Tiptoeing into Music

Have you ever tried teaching musical chord theory to a six-year-old?

Me either.  

Wow, that would be crazy.  I can’t even imagine.  I suppose there are people who can do it–and six-year-olds who can learn it–but they’re not in my immediate family.

If I’m being honest, my own grasp of music theory isn’t that great, but that doesn’t mean I can’t play what have been called the “three magic chords” on a few different instruments.  In case you don’t know, and you’re not six years old, the “three magic chords” in any key are the 1st, the 4th, and the fifth; in the key of C, that would be C, F, and G.  If that doesn’t make sense, please just trust me for now.  Many, many songs are based on those three chords alone; if you want me to I can make up a percentage, but for now I’ll leave it at, “it’s a lot.”

So, back to the six-year-old.  It’s my youngest granddaughter (my regular readers nod their heads and whisper, “Of course it is”), who’s been showing an interest in music for a few years now.  Until now, my encouragement has been limited to modeling (read: playing) and making instruments available.  Making them available, that is, with close supervision for everything except the dulcimer since it’s darn near indestructible.

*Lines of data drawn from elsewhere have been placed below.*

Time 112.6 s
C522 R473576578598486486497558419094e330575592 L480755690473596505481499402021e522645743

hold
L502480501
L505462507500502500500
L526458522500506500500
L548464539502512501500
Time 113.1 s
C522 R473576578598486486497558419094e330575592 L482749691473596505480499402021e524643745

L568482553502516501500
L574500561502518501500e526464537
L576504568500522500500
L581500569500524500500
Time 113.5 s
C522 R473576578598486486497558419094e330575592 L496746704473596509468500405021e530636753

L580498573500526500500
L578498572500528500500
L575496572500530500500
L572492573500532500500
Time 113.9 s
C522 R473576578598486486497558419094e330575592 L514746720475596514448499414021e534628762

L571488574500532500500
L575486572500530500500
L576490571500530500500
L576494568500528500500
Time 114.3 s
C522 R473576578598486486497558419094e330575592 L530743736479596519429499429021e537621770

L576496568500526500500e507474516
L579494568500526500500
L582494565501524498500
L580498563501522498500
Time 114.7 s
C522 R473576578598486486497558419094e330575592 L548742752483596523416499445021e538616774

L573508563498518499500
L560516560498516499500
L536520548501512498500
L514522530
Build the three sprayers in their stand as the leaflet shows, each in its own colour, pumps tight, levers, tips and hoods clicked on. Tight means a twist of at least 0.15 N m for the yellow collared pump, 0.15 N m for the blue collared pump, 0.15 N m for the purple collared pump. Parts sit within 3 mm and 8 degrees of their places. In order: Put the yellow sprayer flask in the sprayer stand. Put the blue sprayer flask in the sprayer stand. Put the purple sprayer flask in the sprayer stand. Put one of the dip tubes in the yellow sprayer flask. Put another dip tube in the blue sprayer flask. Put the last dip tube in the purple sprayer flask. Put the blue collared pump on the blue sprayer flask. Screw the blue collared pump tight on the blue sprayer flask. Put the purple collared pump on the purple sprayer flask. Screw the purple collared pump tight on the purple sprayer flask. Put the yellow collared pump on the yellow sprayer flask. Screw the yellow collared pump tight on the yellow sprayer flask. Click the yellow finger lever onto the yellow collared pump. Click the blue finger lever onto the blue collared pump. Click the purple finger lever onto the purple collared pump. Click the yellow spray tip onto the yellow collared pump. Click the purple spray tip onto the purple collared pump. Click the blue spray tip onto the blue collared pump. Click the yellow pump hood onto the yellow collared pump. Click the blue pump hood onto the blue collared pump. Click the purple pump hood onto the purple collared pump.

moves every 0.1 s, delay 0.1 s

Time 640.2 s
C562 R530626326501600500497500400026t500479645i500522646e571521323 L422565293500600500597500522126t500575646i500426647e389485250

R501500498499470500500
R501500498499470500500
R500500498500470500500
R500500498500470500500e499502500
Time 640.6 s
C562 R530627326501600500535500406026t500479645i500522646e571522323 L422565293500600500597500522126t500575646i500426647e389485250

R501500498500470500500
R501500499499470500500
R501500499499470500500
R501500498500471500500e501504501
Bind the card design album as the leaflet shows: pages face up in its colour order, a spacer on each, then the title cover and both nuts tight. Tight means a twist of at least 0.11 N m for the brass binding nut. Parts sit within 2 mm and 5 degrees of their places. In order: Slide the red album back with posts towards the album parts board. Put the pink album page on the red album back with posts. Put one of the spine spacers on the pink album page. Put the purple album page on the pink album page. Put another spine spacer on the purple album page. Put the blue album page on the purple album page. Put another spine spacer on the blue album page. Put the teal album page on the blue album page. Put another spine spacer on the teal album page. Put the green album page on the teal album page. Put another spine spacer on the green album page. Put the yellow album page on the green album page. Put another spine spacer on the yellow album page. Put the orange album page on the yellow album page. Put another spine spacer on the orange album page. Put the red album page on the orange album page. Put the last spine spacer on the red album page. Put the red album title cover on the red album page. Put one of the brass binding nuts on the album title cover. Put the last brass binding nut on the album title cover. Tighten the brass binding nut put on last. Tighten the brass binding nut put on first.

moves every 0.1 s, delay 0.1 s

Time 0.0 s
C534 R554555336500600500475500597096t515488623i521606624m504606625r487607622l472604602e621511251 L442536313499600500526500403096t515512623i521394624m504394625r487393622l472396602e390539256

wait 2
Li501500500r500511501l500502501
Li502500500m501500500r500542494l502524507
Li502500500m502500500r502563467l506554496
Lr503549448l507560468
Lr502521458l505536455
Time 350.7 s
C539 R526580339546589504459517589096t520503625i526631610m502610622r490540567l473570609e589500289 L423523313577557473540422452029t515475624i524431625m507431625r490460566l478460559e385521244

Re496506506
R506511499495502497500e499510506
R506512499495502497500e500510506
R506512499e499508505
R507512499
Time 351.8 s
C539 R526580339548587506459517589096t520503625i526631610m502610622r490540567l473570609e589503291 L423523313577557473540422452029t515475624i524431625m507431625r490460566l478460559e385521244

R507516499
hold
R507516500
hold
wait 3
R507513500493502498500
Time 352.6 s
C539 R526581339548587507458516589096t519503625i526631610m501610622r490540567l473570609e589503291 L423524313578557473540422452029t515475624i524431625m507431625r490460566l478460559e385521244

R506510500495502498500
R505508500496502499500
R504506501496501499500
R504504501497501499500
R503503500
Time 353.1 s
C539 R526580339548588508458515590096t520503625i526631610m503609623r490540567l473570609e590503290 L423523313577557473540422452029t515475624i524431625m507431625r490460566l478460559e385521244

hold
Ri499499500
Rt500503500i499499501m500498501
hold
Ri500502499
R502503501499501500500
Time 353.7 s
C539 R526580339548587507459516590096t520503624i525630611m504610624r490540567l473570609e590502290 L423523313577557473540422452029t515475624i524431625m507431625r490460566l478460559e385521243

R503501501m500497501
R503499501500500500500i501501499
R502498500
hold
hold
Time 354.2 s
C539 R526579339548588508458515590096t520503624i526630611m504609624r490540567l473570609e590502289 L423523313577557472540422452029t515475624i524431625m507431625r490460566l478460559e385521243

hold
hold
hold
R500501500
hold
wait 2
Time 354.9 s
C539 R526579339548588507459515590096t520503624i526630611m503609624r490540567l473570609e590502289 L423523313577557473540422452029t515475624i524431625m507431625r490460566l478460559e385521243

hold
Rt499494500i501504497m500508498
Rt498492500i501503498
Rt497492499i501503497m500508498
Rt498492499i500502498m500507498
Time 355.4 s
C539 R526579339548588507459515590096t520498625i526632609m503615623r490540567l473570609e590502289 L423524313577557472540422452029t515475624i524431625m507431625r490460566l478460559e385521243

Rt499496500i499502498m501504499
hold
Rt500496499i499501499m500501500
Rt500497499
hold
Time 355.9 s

When it comes to actually teaching, though, one of the obstacles young people face when learning a stringed instrument is, well, the strings.  Typically steel with a diameter measured in thousands of an inch, they’re tensioned to a degree that means simply pushing them to the fingerboard is anything but simple when your hand is small.  Adults know the pain as well when they first start playing–it’s hard.

The aforementioned dulcimer is nice to play because of its low string action, but it’s not a “guitar,” and it doesn’t have the same appeal as the instrument grandpa plays.  

Enter the ukulele.

The ukulele has enjoyed a surge of popularity in the last decade or so, but until now I’ve largely let it go by.  My, ahem, older readers might get the reference when I say that my being well over six feet tall and the fact that I go by, “Tim,” has had something to do with my hesitation toward the instrument.  Maybe I just wanted to avoid the latest fad, I don’t know.  Regardless, I haven’t had an interest until my youngest kin expressed a desire to play an instrument like the one I do.

Though the ukulele isn’t indestructible, it is relatively inexpensive, so two of them now have a home in my living room, readily available to the youngest musicians in my life as well as to me.  They’re fun to play, and they’ve got me thinking about polishing up my falsetto. We’ll see.

3 Comments

  1. That sounds like so much fun! My 8 year old is desperate to learn the banjo, and has been for a long time. My husband took him to a ukulele class that was supposedly for beginners and okay for kids, but it wasn’t really. He’s taking piano while waiting for his fingers and hands to grow!

    Liked by 1 person

  2. I really like the innuendo in your title and your post about someone else named Tim only those of us old enough would know! I hope your uke lessons with your youngest grandchild go well. I have one, but sadly, have never learned to play it. Enjoy!